6. The method for detecting Android cryptographic misuse based on graph structure code slicing according to any one of claims 1-4, characterized in that, The training of neural network models using datasets includes: Create a graph convolution with 3 layers A neural network model composed of "pooling" modules; The graph-structured code slices are used as input to the neural network model. After multiple convolutions, pooling, and ReadOut loops, a trained neural network model is obtained.
7. A device for detecting Android cryptographic misuse based on graph structure code slicing, characterized in that, include: The reverse engineering module is used to perform reverse engineering on the Android application to be tested and obtain its source code. The graph structure slicing module is used to obtain the source code program dependency graph of an Android application and perform graph structure slicing to obtain candidate graph structured code slices for encryption misuse. The graph information representation module is used to represent the structured code slices of candidate graphs for cryptographic misuse, and to represent their graph information as a dataset for neural network model learning.
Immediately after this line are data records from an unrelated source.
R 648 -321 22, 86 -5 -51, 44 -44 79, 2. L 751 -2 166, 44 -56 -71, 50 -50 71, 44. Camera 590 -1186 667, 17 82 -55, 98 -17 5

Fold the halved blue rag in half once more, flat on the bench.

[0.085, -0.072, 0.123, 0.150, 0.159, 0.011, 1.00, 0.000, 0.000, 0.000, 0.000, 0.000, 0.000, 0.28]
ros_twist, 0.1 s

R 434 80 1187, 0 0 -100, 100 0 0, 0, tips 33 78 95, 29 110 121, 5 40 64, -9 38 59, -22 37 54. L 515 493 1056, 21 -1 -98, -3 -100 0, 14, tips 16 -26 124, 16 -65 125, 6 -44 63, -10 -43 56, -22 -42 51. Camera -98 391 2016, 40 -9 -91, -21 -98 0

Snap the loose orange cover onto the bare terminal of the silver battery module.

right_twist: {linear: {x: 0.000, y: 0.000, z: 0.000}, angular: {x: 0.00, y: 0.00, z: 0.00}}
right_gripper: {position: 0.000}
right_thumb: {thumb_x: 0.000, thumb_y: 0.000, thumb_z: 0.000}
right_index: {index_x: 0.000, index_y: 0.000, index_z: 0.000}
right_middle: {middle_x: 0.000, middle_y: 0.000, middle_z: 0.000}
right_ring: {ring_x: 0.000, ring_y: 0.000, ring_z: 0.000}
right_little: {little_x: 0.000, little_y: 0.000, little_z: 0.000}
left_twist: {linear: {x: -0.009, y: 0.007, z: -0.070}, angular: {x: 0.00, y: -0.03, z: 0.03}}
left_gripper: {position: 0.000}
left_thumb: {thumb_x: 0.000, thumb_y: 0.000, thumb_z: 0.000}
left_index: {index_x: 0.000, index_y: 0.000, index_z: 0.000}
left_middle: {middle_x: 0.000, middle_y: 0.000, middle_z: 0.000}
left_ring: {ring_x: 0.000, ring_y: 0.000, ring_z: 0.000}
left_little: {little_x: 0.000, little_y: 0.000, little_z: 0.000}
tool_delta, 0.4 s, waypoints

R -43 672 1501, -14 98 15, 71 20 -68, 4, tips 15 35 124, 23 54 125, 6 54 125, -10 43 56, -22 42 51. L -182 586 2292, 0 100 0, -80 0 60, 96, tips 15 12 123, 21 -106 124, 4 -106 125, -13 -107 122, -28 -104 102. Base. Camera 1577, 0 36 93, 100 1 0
The model training module is used to train neural network models using datasets. The misuse detection module is used to detect Android applications using a trained neural network model and output cryptographic misuse results. The process by which the graph structure slicing module obtains the source code program dependency graph of the Android application and performs graph structure slicing is as follows: Analyze the control flow and data flow of the program source code to obtain a program dependency graph based on functions in the source code. Specifically, first construct the source code control flow graph, then analyze the control dependency relationship and data dependency relationship between nodes respectively. Based on the control flow graph, remove the original control flow edges and add data dependency edges and new control flow edges to obtain a program dependency graph based on functions. If the code statements corresponding to the nodes in the program dependency graph conform to the syntax features of cryptographic algorithms, they are identified as candidate encryption misuse nodes. The program slicing technique is used to separate candidate encryption misuse nodes from the program dependency graph, and based on the candidate encryption misuse nodes, nodes and corresponding edges that have data dependency or control dependency relationships with the candidate nodes are extracted from the program dependency graph to form a structured code slice of the encryption misuse candidate graph; If a node in the structured code slice of the candidate cryptographic misuse graph contains a cryptographic misuse, the slice to which the node belongs is marked as a code slice with cryptographic misuse.
8. A computer device, characterized in that, The device includes a processor, a memory, and a bus. The memory stores machine-readable instructions executable by the processor. When the computer device is running, the processor communicates with the memory via the bus, and the processor executes the machine-readable instructions to perform the steps of the method for detecting Android cryptographic misuse based on graph structure code slicing as described in any one of claims 1-6.
9. A storage medium, characterized in that, The storage medium stores a computer program that, when executed by a processor, performs the steps of the method for detecting Android cryptographic misuse based on graph structure code slicing as described in any one of claims 1-6.